Патриция Хэган
Любовь и честь
Пролог
Париж
1895 год
Сквозь открытое окно в комнату врывался легкий ветерок, и принесенное им сладкое дыхание весны вытесняло из больничной палаты запахи лекарств.
Джейд О’Бэннон Колтрейн неподвижно лежала на железной койке. Ее глаза были закрыты, а длинные темные ресницы касались бледных щек. Но даже сейчас ее редкая ирландско-русская красота вызывала восхищение. Джейд происходила из царской династии Романовых. Всякий, кто знал Джейд, утверждал, что она обладала не только красотой, но и добрым нравом.
Джейд ждала своего первенца. Снова начались родовые схватки, и она, застонав, положила руки на свой огромный живот.
Колт Колтрейн не сводил глаз с жены. О Боже, как он любил ее! А ведь однажды чуть не потерял…

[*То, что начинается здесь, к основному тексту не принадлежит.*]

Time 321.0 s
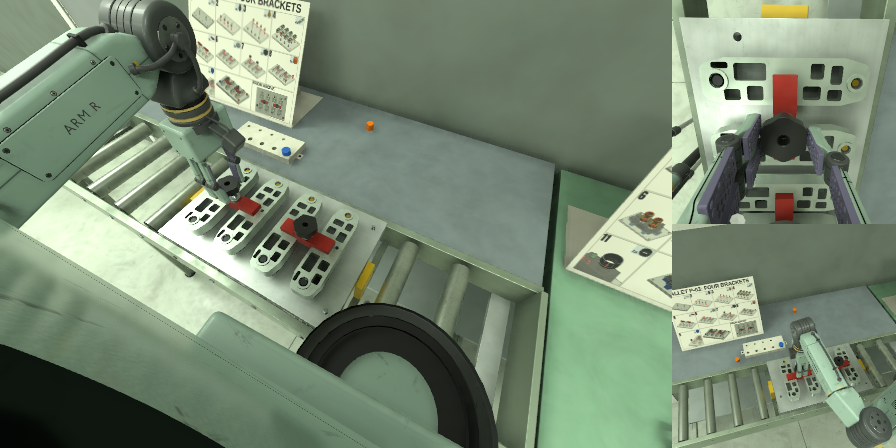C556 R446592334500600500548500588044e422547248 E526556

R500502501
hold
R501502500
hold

Колт покачал головой, стряхивая с себя причиняющие душевную боль воспоминания. С тех времен минула целая вечность. Пережитые тогда бурные события теперь уже не имеют значения. Ныне Колт и Джейд вместе и больше никогда не расстанутся.
Несколько часов назад начались преждевременные роды: предполагалось, что ребенок появится на свет лишь где-то через полтора месяца.
Колт оторвал взор от Джейд и взглянул на свою мать, сидевшую по другую сторону кровати. Достигнув зрелого возраста, Китти Райт Колтрейн осталась такой же прекрасной, какой была в юности. Ее необыкновенные фиалкового цвета глаза по-прежнему отсвечивали золотистыми блестками, а рыжие волосы сияли огненными бликами заходящего солнца.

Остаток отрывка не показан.